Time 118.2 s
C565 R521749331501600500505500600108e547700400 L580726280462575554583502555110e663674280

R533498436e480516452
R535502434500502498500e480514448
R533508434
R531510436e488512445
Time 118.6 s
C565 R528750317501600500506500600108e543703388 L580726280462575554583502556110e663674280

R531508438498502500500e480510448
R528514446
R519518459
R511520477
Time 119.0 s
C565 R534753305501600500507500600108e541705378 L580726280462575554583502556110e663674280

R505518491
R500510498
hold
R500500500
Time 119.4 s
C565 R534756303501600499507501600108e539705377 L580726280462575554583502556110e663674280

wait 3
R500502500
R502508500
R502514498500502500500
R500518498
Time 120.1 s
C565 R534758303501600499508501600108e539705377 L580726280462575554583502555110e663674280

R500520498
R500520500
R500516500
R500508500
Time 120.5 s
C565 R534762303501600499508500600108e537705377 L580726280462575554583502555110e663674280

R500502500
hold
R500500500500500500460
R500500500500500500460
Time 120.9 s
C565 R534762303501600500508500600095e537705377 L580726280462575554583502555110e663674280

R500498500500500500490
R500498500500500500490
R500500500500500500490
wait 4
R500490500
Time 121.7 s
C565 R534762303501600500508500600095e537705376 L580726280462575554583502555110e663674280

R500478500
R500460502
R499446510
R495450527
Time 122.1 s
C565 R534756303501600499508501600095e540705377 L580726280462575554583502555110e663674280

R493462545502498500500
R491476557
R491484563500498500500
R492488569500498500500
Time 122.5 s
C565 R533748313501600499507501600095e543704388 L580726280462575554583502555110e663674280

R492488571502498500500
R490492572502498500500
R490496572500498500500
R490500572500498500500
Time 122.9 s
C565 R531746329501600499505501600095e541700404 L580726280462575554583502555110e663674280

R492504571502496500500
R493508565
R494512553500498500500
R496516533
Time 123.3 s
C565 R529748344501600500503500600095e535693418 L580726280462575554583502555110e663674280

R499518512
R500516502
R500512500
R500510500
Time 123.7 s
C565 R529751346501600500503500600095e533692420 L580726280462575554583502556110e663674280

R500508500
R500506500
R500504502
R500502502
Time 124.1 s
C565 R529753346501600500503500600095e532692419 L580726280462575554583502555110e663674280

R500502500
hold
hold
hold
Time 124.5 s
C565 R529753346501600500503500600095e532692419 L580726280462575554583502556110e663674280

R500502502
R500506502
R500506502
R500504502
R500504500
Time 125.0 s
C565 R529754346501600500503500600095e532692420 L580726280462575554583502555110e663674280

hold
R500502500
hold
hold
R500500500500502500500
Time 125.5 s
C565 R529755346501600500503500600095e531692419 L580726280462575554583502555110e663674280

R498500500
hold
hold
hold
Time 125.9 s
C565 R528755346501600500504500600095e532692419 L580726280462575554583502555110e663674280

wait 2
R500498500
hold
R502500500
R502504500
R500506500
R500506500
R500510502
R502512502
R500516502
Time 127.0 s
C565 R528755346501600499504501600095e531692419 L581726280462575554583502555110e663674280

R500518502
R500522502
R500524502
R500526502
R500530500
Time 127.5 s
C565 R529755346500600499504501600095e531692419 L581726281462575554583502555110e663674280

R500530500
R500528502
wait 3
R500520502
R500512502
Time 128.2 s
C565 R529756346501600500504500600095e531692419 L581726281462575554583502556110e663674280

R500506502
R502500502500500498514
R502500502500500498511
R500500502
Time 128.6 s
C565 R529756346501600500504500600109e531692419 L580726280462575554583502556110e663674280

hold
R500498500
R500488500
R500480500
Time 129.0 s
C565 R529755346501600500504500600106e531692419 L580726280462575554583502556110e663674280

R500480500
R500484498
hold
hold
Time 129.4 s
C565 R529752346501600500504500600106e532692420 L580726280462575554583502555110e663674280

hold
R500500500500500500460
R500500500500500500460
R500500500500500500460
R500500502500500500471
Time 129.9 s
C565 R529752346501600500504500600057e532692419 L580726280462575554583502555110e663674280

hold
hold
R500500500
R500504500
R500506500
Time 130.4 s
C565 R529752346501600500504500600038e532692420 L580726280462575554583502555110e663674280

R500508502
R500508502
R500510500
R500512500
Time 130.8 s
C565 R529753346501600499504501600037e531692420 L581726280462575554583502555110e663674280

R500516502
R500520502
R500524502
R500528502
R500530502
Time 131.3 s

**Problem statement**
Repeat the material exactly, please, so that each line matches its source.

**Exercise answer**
Time 118.2 s
C565 R521749331501600500505500600108e547700400 L580726280462575554583502555110e663674280

R533498436e480516452
R535502434500502498500e480514448
R533508434
R531510436e488512445
Time 118.6 s
C565 R528750317501600500506500600108e543703388 L580726280462575554583502556110e663674280

R531508438498502500500e480510448
R528514446
R519518459
R511520477
Time 119.0 s
C565 R534753305501600500507500600108e541705378 L580726280462575554583502556110e663674280

R505518491
R500510498
hold
R500500500
Time 119.4 s
C565 R534756303501600499507501600108e539705377 L580726280462575554583502556110e663674280

wait 3
R500502500
R502508500
R502514498500502500500
R500518498
Time 120.1 s
C565 R534758303501600499508501600108e539705377 L580726280462575554583502555110e663674280

R500520498
R500520500
R500516500
R500508500
Time 120.5 s
C565 R534762303501600499508500600108e537705377 L580726280462575554583502555110e663674280

R500502500
hold
R500500500500500500460
R500500500500500500460
Time 120.9 s
C565 R534762303501600500508500600095e537705377 L580726280462575554583502555110e663674280

R500498500500500500490
R500498500500500500490
R500500500500500500490
wait 4
R500490500
Time 121.7 s
C565 R534762303501600500508500600095e537705376 L580726280462575554583502555110e663674280

R500478500
R500460502
R499446510
R495450527
Time 122.1 s
C565 R534756303501600499508501600095e540705377 L580726280462575554583502555110e663674280

R493462545502498500500
R491476557
R491484563500498500500
R492488569500498500500
Time 122.5 s
C565 R533748313501600499507501600095e543704388 L580726280462575554583502555110e663674280

R492488571502498500500
R490492572502498500500
R490496572500498500500
R490500572500498500500
Time 122.9 s
C565 R531746329501600499505501600095e541700404 L580726280462575554583502555110e663674280

R492504571502496500500
R493508565
R494512553500498500500
R496516533
Time 123.3 s
C565 R529748344501600500503500600095e535693418 L580726280462575554583502555110e663674280

R499518512
R500516502
R500512500
R500510500
Time 123.7 s
C565 R529751346501600500503500600095e533692420 L580726280462575554583502556110e663674280

R500508500
R500506500
R500504502
R500502502
Time 124.1 s
C565 R529753346501600500503500600095e532692419 L580726280462575554583502555110e663674280

R500502500
hold
hold
hold
Time 124.5 s
C565 R529753346501600500503500600095e532692419 L580726280462575554583502556110e663674280

R500502502
R500506502
R500506502
R500504502
R500504500
Time 125.0 s
C565 R529754346501600500503500600095e532692420 L580726280462575554583502555110e663674280

hold
R500502500
hold
hold
R500500500500502500500
Time 125.5 s
C565 R529755346501600500503500600095e531692419 L580726280462575554583502555110e663674280

R498500500
hold
hold
hold
Time 125.9 s
C565 R528755346501600500504500600095e532692419 L580726280462575554583502555110e663674280

wait 2
R500498500
hold
R502500500
R502504500
R500506500
R500506500
R500510502
R502512502
R500516502
Time 127.0 s
C565 R528755346501600499504501600095e531692419 L581726280462575554583502555110e663674280

R500518502
R500522502
R500524502
R500526502
R500530500
Time 127.5 s
C565 R529755346500600499504501600095e531692419 L581726281462575554583502555110e663674280

R500530500
R500528502
wait 3
R500520502
R500512502
Time 128.2 s
C565 R529756346501600500504500600095e531692419 L581726281462575554583502556110e663674280

R500506502
R502500502500500498514
R502500502500500498511
R500500502
Time 128.6 s
C565 R529756346501600500504500600109e531692419 L580726280462575554583502556110e663674280

hold
R500498500
R500488500
R500480500
Time 129.0 s
C565 R529755346501600500504500600106e531692419 L580726280462575554583502556110e663674280

R500480500
R500484498
hold
hold
Time 129.4 s
C565 R529752346501600500504500600106e532692420 L580726280462575554583502555110e663674280

hold
R500500500500500500460
R500500500500500500460
R500500500500500500460
R500500502500500500471
Time 129.9 s
C565 R529752346501600500504500600057e532692419 L580726280462575554583502555110e663674280

hold
hold
R500500500
R500504500
R500506500
Time 130.4 s
C565 R529752346501600500504500600038e532692420 L580726280462575554583502555110e663674280

R500508502
R500508502
R500510500
R500512500
Time 130.8 s
C565 R529753346501600499504501600037e531692420 L581726280462575554583502555110e663674280

R500516502
R500520502
R500524502
R500528502
R500530502
Time 131.3 s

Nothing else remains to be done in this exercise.